My chest tightened further, but not with sentiment – it was still hard to breathe, even if I tried to inhale on the rhythm of the clapping hands and stamping feet. Lucas jumped the flame one last time and ran to the wood piled for the bonfire, throwing the torch into the center of it. The whole crowd burst into spontaneous applause as it exploded in light and heat. I was busy trying to get enough air in my lungs to call for help.

The problem was, in the end, that my heart had yet to stop beating triple-time since Charles ambushed me in the forest. I tried to keep up with the clapping, the shouting bounced around and around in my head, but I couldn't. I wanted to see the bonfire and see Lucas pull his mask off and pick a girl for the dancing, but everything was narrowing down to a pinprick of light. Pain was flaring in my chest and my throat felt like it was closing off.
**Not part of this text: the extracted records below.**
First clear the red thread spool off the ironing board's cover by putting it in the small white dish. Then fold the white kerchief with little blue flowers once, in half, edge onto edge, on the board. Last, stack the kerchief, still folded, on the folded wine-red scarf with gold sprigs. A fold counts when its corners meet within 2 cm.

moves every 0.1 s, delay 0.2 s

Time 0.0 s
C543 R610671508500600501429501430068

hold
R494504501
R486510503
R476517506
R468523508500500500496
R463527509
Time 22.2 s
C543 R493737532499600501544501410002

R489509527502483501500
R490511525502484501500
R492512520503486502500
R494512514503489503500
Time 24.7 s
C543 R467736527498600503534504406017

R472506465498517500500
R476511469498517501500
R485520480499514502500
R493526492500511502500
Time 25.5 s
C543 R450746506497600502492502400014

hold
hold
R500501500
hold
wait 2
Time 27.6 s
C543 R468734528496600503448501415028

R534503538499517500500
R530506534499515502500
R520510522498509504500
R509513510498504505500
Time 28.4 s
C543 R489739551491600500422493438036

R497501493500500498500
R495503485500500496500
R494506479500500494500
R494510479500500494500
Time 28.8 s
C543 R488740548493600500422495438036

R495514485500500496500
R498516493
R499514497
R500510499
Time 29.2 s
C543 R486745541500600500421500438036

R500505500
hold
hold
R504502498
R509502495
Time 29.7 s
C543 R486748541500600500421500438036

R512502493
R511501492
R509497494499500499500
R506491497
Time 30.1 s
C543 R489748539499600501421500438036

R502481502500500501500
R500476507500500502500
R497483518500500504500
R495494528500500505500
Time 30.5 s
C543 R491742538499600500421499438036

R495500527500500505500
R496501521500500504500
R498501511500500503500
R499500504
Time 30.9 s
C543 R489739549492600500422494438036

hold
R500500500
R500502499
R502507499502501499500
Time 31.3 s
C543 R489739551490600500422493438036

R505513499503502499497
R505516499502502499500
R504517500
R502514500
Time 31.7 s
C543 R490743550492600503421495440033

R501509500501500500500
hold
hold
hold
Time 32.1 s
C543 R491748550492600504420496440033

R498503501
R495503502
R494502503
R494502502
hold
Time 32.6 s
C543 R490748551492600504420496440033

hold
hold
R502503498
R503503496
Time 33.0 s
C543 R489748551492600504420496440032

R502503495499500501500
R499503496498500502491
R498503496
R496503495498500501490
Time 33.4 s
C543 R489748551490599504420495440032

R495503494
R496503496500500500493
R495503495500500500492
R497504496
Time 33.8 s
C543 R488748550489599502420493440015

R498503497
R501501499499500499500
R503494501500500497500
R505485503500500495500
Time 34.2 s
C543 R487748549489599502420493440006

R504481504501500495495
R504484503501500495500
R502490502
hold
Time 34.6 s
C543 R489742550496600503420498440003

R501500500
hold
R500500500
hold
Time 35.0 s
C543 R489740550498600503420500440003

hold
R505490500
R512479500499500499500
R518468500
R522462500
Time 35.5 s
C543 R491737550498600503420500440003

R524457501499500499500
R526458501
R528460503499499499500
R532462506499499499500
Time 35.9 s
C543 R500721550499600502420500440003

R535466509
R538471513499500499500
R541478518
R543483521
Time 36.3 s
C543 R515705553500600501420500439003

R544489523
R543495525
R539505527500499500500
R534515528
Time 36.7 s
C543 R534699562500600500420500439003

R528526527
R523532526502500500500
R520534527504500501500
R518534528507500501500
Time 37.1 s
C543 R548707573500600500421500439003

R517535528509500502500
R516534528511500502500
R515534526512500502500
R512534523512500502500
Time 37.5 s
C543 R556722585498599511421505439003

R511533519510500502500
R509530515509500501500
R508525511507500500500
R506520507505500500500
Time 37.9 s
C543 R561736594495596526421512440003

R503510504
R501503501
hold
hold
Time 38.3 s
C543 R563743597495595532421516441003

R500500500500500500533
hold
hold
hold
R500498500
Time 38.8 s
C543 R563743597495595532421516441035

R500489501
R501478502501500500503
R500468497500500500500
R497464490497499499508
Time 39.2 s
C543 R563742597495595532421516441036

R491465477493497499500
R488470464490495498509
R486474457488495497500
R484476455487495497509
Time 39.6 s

It was in the middle of Low Ferry's oldest ritual, then, that it happened: my heart gave out entirely from the strain and shock and the blow I'd taken when I'd fallen.

To everyone's surprise, mine not least of all, I died.

***

Fortunately for me, it was a short death. Which is not to say that the process of dying was short (though that too) but rather the time I spent dead could be measured in minutes rather than on a scale of "now" to "judgment day".